SO in industrial production flue gas ₂ The source of the sulfur is mainly formed by oxidation reaction of sulfur components contained in fossil fuels, particularly in the processes of coal combustion and ore pyrometallurgy and air. SO in tail gas ₂ The random discharge without treatment not only causes environmental pollution such as atmosphere and the like, but also causes SO ₂ This industrial raw material resource is extremely wasted. At present, the industry can treat SO in the flue gas ₂ The removing method mainly comprises an acid-base neutralization reaction method, a physical chemical adsorption method and the like. Wherein the acid-base neutralization reaction method mainly utilizes alkaline substances such as limestone, lime, caustic soda, ammonia water and the like and SO ₂ The reaction is used for removing, and the physical and chemical adsorption method mainly adopts ionic liquid to remove SO ₂ To complete. Acid-base neutralization method although eliminating SO ₂ But at the same time SO ₂ Other substances, SO, are also formed ₂ The value of the gypsum cannot be utilized, and the formed sulfate such as gypsum, mirabilite and the like not only causes the saturated and excessive gypsum market to be difficult to digest, but also under a certain condition, the desulfurized gypsum cannot be effectively utilized due to the reduced quality, and secondary pollution is easily formed due to improper disposal. The cost of sodium hydroxide and ammonia water desulphurization is relatively high, the economy is not good, and ammonia is easy to escape into the air to cause secondary pollution. Physical and chemical adsorption processes, e.g. ionic liquid SO removal ₂ Although effective in eliminating SO ₂ Pollution to atmosphere and recovery of SO ₂ But the ionic liquid ratio in the market is presentThe ionic liquid is expensive, so that the use cost is high, the ionic liquid has certain requirements on the use environment, if the dust in the flue gas is large, the ionic liquid is polluted, the environment influence resistance is low, and the use range of the ionic liquid is limited.

Disclosure of Invention

Aiming at the defects of the method for treating sulfur dioxide flue gas in the prior art, the invention aims to provide 1, 4-trihydroxyethylbenzediammonium sulfate or 1,3, 5-trihydroxyethylbenzethonium triammonium sulfate, wherein the two quaternary ammonium salts have ionic liquid characteristics, show better adsorption capacity to sulfur dioxide, have the characteristics of higher adsorption saturation, stronger adsorption capacity, good performance stability, easy desorption and the like, and have absolute cost advantage compared with the existing ionic liquid.

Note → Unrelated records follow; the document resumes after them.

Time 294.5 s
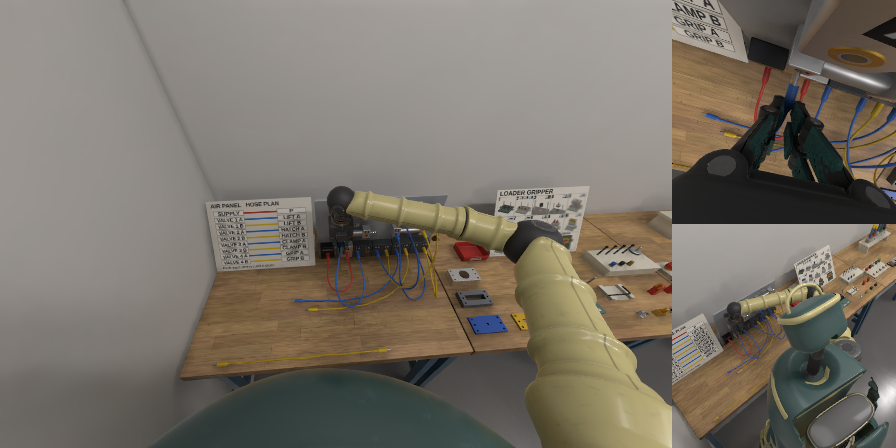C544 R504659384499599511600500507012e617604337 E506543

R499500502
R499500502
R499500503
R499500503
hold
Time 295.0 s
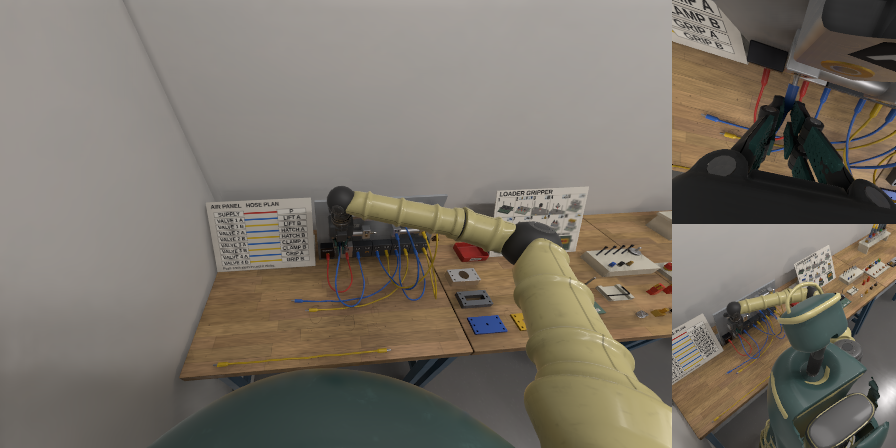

The second purpose of the invention is to provide a method for synthesizing 1, 4-trihydroxyethylbenzediammonium sulfate or 1,3, 5-trihydroxyethylbenzethonium triammonium sulfate, which uses raw materials such as 1, 4-p-dihalobenzethonium or 1,3, 5-tri (halogenated methyl) benzene, triethanolamine, sulfuric acid and the like as conventional chemical raw materials, is cheap and easy to obtain, has simple steps and mild conditions, and is beneficial to large-scale production.

The third purpose of the invention is to provide the application of the 1, 4-trihydroxyethylbenz diammonium sulfate or the 1,3, 5-trihydroxyethylbenz triammonium sulfate as the sulfur dioxide adsorbing material, the two quaternary ammonium salts have better adsorption capacity to sulfur dioxide, have the characteristics of higher adsorption saturation, stronger adsorption capacity, good performance stability, easy desorption, repeated use, low application cost and the like, and the requirement of SO-containing sulfur dioxide adsorbing material in the market is met ₂ Flue gas treatment and SO recovery ₂ Etc. actual requirements.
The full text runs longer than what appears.